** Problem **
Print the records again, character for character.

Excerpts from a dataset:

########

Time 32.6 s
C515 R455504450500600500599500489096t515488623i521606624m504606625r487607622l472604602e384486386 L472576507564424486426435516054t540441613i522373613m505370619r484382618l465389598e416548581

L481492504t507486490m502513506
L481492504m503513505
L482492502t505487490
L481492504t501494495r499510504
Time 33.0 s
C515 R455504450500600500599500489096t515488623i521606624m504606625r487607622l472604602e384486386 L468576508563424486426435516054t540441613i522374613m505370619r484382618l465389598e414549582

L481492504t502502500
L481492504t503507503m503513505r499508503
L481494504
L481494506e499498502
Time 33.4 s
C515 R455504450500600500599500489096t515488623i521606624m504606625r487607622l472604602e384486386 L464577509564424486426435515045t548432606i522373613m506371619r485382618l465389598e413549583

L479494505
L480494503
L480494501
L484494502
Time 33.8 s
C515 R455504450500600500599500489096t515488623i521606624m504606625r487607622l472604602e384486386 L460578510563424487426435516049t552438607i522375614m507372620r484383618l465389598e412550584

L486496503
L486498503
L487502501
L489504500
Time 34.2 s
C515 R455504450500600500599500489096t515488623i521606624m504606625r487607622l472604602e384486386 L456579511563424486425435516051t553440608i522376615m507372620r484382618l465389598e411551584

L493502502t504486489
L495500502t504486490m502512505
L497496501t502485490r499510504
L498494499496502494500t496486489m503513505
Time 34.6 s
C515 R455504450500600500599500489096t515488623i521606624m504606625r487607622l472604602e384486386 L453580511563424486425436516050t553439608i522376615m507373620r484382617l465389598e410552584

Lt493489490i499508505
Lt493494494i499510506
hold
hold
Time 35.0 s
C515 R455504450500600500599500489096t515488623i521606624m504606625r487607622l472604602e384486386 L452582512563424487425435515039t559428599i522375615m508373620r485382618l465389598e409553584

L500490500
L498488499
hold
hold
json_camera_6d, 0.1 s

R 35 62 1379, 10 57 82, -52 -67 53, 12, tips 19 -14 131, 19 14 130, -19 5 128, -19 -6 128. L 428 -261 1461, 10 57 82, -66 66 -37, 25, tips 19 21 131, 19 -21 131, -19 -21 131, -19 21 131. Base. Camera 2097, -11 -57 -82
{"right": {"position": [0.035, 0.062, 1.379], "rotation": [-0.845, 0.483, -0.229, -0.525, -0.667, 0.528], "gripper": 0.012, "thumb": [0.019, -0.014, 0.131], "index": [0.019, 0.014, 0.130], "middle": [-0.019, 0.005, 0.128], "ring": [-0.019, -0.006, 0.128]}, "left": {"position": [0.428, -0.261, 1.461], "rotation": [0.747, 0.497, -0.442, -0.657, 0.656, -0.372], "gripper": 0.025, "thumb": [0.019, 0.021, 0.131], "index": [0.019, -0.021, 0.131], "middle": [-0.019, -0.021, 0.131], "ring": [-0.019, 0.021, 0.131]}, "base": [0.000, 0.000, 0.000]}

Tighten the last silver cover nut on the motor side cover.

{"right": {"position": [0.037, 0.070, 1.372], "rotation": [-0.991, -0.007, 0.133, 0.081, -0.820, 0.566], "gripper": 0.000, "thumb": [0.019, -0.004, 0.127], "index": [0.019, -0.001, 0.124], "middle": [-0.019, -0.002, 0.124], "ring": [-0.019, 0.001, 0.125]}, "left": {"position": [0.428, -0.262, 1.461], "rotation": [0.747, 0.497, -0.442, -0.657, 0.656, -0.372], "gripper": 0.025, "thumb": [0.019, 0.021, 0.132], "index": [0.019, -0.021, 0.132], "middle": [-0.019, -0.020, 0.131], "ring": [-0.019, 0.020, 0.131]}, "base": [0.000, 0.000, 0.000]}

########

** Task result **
Time 32.6 s
C515 R455504450500600500599500489096t515488623i521606624m504606625r487607622l472604602e384486386 L472576507564424486426435516054t540441613i522373613m505370619r484382618l465389598e416548581

L481492504t507486490m502513506
L481492504m503513505
L482492502t505487490
L481492504t501494495r499510504
Time 33.0 s
C515 R455504450500600500599500489096t515488623i521606624m504606625r487607622l472604602e384486386 L468576508563424486426435516054t540441613i522374613m505370619r484382618l465389598e414549582

L481492504t502502500
L481492504t503507503m503513505r499508503
L481494504
L481494506e499498502
Time 33.4 s
C515 R455504450500600500599500489096t515488623i521606624m504606625r487607622l472604602e384486386 L464577509564424486426435515045t548432606i522373613m506371619r485382618l465389598e413549583

L479494505
L480494503
L480494501
L484494502
Time 33.8 s
C515 R455504450500600500599500489096t515488623i521606624m504606625r487607622l472604602e384486386 L460578510563424487426435516049t552438607i522375614m507372620r484383618l465389598e412550584

L486496503
L486498503
L487502501
L489504500
Time 34.2 s
C515 R455504450500600500599500489096t515488623i521606624m504606625r487607622l472604602e384486386 L456579511563424486425435516051t553440608i522376615m507372620r484382618l465389598e411551584

L493502502t504486489
L495500502t504486490m502512505
L497496501t502485490r499510504
L498494499496502494500t496486489m503513505
Time 34.6 s
C515 R455504450500600500599500489096t515488623i521606624m504606625r487607622l472604602e384486386 L453580511563424486425436516050t553439608i522376615m507373620r484382617l465389598e410552584

Lt493489490i499508505
Lt493494494i499510506
hold
hold
Time 35.0 s
C515 R455504450500600500599500489096t515488623i521606624m504606625r487607622l472604602e384486386 L452582512563424487425435515039t559428599i522375615m508373620r485382618l465389598e409553584

L500490500
L498488499
hold
hold
json_camera_6d, 0.1 s

R 35 62 1379, 10 57 82, -52 -67 53, 12, tips 19 -14 131, 19 14 130, -19 5 128, -19 -6 128. L 428 -261 1461, 10 57 82, -66 66 -37, 25, tips 19 21 131, 19 -21 131, -19 -21 131, -19 21 131. Base. Camera 2097, -11 -57 -82
{"right": {"position": [0.035, 0.062, 1.379], "rotation": [-0.845, 0.483, -0.229, -0.525, -0.667, 0.528], "gripper": 0.012, "thumb": [0.019, -0.014, 0.131], "index": [0.019, 0.014, 0.130], "middle": [-0.019, 0.005, 0.128], "ring": [-0.019, -0.006, 0.128]}, "left": {"position": [0.428, -0.261, 1.461], "rotation": [0.747, 0.497, -0.442, -0.657, 0.656, -0.372], "gripper": 0.025, "thumb": [0.019, 0.021, 0.131], "index": [0.019, -0.021, 0.131], "middle": [-0.019, -0.021, 0.131], "ring": [-0.019, 0.021, 0.131]}, "base": [0.000, 0.000, 0.000]}

Tighten the last silver cover nut on the motor side cover.

{"right": {"position": [0.037, 0.070, 1.372], "rotation": [-0.991, -0.007, 0.133, 0.081, -0.820, 0.566], "gripper": 0.000, "thumb": [0.019, -0.004, 0.127], "index": [0.019, -0.001, 0.124], "middle": [-0.019, -0.002, 0.124], "ring": [-0.019, 0.001, 0.125]}, "left": {"position": [0.428, -0.262, 1.461], "rotation": [0.747, 0.497, -0.442, -0.657, 0.656, -0.372], "gripper": 0.025, "thumb": [0.019, 0.021, 0.132], "index": [0.019, -0.021, 0.132], "middle": [-0.019, -0.020, 0.131], "ring": [-0.019, 0.020, 0.131]}, "base": [0.000, 0.000, 0.000]}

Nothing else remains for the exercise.